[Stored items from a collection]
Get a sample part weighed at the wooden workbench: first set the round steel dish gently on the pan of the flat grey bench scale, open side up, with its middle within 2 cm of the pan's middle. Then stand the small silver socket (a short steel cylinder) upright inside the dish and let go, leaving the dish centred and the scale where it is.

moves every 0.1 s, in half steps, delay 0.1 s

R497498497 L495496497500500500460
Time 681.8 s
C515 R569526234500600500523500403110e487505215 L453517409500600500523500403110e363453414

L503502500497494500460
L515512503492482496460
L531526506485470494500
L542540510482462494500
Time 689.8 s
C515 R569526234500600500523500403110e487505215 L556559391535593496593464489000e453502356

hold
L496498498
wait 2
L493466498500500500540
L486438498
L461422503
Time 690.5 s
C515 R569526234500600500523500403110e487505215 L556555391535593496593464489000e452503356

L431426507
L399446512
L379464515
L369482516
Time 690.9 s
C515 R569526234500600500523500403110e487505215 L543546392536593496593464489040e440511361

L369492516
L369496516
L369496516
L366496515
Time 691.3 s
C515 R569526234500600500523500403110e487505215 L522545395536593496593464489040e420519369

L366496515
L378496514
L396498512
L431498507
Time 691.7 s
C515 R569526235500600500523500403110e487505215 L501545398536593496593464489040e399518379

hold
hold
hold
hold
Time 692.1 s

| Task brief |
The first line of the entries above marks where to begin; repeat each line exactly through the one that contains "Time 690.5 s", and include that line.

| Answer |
Get a sample part weighed at the wooden workbench: first set the round steel dish gently on the pan of the flat grey bench scale, open side up, with its middle within 2 cm of the pan's middle. Then stand the small silver socket (a short steel cylinder) upright inside the dish and let go, leaving the dish centred and the scale where it is.

moves every 0.1 s, in half steps, delay 0.1 s

R497498497 L495496497500500500460
Time 681.8 s
C515 R569526234500600500523500403110e487505215 L453517409500600500523500403110e363453414

L503502500497494500460
L515512503492482496460
L531526506485470494500
L542540510482462494500
Time 689.8 s
C515 R569526234500600500523500403110e487505215 L556559391535593496593464489000e453502356

hold
L496498498
wait 2
L493466498500500500540
L486438498
L461422503
Time 690.5 s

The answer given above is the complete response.